Still, says Gooding, "there was a good circumstantial case, but nothing that absolutely nailed it." Starting on Aug. 14, Gooding says, he spent "virtually every waking hour" with Rowlands in an effort to come up with visual confirmation. Four days later, the Star reserved a room overlooking the balcony of the suite (No. 205) at Washington's Jefferson Hotel where she and Morris supposedly met, and Gooding plotted to take pictures. (A photographer would shoot stills while Gooding operated a video camera). Rowlands came up with the idea of bringing along her Yorkshire terrier, Bijou, to make sure she could lure Morris onto the balcony.

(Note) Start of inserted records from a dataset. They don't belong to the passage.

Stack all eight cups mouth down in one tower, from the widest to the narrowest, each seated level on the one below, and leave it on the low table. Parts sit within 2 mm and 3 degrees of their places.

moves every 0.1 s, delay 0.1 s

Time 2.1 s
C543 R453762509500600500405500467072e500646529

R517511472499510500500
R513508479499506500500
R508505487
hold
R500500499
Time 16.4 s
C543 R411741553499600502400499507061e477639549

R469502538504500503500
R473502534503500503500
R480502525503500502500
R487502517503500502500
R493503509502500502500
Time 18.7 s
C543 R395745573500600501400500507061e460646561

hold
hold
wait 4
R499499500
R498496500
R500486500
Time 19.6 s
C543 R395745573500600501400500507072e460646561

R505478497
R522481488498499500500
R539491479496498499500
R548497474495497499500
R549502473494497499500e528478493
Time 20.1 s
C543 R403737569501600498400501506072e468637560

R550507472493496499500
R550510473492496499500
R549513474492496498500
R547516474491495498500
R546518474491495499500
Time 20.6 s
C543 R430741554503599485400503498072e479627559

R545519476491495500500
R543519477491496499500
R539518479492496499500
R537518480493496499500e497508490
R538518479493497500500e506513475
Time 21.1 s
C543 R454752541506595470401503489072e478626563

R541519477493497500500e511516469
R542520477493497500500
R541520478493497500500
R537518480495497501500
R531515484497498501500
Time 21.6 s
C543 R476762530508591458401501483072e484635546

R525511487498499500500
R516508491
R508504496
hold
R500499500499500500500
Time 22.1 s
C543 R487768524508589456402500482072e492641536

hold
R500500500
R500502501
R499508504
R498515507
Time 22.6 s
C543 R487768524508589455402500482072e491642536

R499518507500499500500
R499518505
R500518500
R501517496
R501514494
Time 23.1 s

The Star sleuths spent five more days waiting, as Morris' work delayed a planned assignation with Rowlands; finally they met on the night of Aug. 22. While Morris was on the phone, Rowlands went onto the balcony. Morris soon followed, and the rest is tabloid history. "I didn't want her to do anything out of the ordinary," says Gooding, in response to charges of entrapment. "I didn't ask her to ask him any questions, to pump him or anything. But the only way that people would believe this story was to have pictures."

Once he had them, Gooding called Morris last Tuesday for comment (Morris hung up on him once and did not respond to several messages) and prepared to run the story. But five days before the issue was scheduled to hit the newsstands, the Star offered its scoop to several newspapers, including the Chicago Tribune and the Wall Street Journal. Only the New York Post went for it. Releasing it to other papers before its actual publication, Bunton insists, was simply an effort to protect the Star's scoop after Morris had been alerted to the story. Said Bunton: "The White House spin doctors might well try and do some damage control, and Dick Morris might resign quietly for personal reasons before we came out. We had five days before we were going on sale. So we got a bit nervous."

Other editors were nervous too--about having to pursue the tawdry story in the midst of reporting on loftier matters like Clinton's acceptance speech. Still, it was a story no news outlet could ignore, one serious enough to bring down the President's chief strategist. As happened so often during the O.J. Simpson trial, the mainstream press had to acknowledge that the tabloids, and tabloid tactics, can sometimes unearth legitimate news. And the Star got another notch in its gun belt.